Snakes do not have good reputations in the bible.  They most often represent loathsome creatures who are crafty and without morals.  Acts 28:3 does not simply call it a snake, but a viper; the connotation adding that the snake is also poisonous and deadly.  

I compare the viper in Acts 28 with the evildoers in Psalm 37.  Snakes themselves are amoral, but represent the immoral; the evil doers and workers of iniquity (Psalms 37:1).  Psalms 37:12 tells us that the evil plot against the righteous and gnash their teeth at them.  This is similar to a viper who is an ambush predator.  Vipers are typically not large enough to devour humans, but they will ambush and bite humans.  Psalms 37:32 reiterates the relationship between the righteous and the wicked stating that the wicked watch the righteous and seek to slay them.  

In our lives there are those who watch us to study us.  They don't study to learn from us or to know us, but they study to plot, to slay and they bear their fangs at us at just the right time.  Psalms 37 tells us that these people are out there but it repeatedly tells us not to fret.  These people are not to arouse fear or anxiety in us.  We are not to lower our character in response to the actions of those with evil plots.  In addition to having feelings of anger, fear, and anxiety, the word fret also means to wear away or consume.  We are not to let the wicked wear us down with their plots.  We are not to fret.  Psalms 37:8 actually tells us that fretting ONLY causes harm.  The bible tells us instead to delight in the Lord; to focus on him.

Understand that people who live in the dark are drawn to our light.  Remember in Mark 5 that the demon possessed man RAN to Jesus when he was afar off.  Some people are attracted to our light because they desire it for themselves.  Understand too that for some our light is a source of shame; a reminder of convictions that they try to silence.  Living in the light attracts darkness.

Living for Christ will mean that some people will plot to destroy us.  That is not an excuse to stop living for Christ and start focusing on the snakes looking to ambush us.  It is not an excuse to become snakes ourselves.  If a venomous snake bites a human, it does not help the human to in turn bite the snake.  We are to trust in Lord, do good, and feed on God's faithfulness.

The Bite

Psalms 37 tells us not to fret, but it never tells us that evil doers will not harm us.  As Christians we are not immune to schemes of the wicked.  Our lives will have pain, betrayal, hurt and embarrassment; often in a public way.  Sometimes Christians are disillusioned when it comes to suffering; believing that it is either punishment of the wicked or the curse of the discontent.  Hebrews 2:10 tells us that God saw fit to make the author of our salvation perfect through suffering.  God allows us to suffer, but our suffering is not in vain.  He uses our suffering to display His power.  People will crowd around to watch a person suffer.  Every public suffering is an opportunity to publicly glorify God.

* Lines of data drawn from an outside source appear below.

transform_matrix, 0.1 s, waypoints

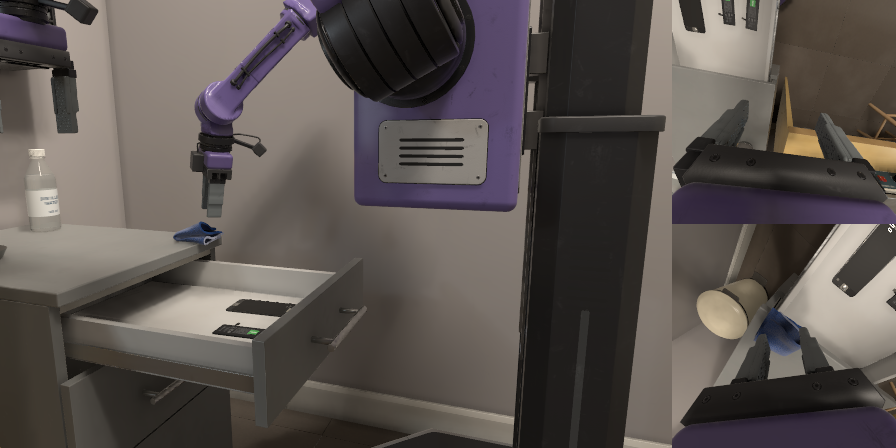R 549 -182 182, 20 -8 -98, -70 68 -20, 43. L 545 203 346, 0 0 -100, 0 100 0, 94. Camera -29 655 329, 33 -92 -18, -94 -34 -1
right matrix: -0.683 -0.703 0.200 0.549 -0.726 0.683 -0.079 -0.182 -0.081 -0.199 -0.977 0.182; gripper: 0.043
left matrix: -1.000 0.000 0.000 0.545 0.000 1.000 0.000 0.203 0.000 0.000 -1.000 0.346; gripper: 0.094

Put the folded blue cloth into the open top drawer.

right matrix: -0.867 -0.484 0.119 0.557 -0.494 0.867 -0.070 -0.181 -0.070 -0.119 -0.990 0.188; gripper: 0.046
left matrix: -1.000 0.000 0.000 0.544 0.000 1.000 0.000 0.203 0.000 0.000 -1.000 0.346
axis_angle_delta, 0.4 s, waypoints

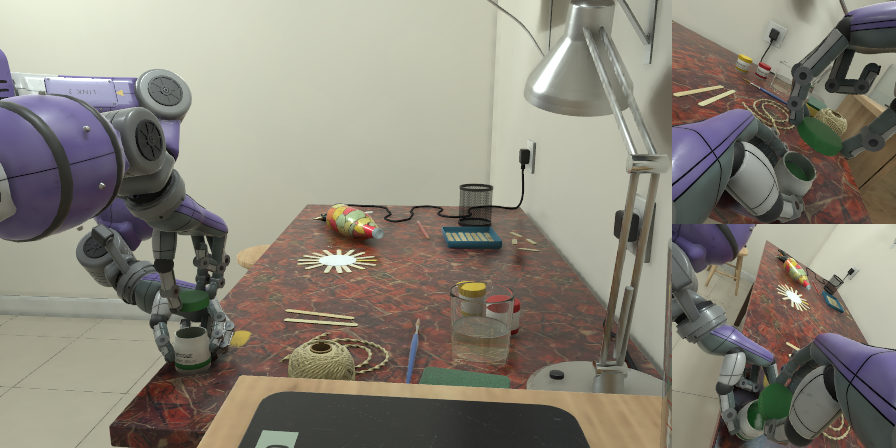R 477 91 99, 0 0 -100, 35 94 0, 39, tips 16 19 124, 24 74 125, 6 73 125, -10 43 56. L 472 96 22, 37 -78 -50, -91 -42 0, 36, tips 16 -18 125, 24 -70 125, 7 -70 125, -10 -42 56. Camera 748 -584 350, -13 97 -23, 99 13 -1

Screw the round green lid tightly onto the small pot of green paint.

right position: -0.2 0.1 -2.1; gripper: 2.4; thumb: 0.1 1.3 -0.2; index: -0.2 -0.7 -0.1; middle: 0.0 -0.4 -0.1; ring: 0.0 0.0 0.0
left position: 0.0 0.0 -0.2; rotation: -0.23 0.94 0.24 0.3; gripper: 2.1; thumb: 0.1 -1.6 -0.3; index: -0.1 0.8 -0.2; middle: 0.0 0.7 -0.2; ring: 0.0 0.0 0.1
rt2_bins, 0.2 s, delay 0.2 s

God did not stop the snake from biting Paul.  The bible says that the snake bit Paul and fastened himself to his hand.  In some instances poisonous snakes will strike without releasing venom.  When a viper latches on however, it is to pump venom into the blood stream of its victim.  There are two types of venom.  One works to immobilize the victim.  The second type is a digestive fluid that devours it's victim.

The bible does not tell us why the venom had no effect on Paul.  Even though God allowed the snake to bite Paul, He may have blocked the venom.  God may have healed Paul after being bitten.  It's possible that God made Paul immune to snake venom like squirrels, mongoose, badgers and certain birds.  Regardless of the reason, we see that the snake's intended purpose in biting Paul was not fulfilled and ultimately the snake perished in the fire.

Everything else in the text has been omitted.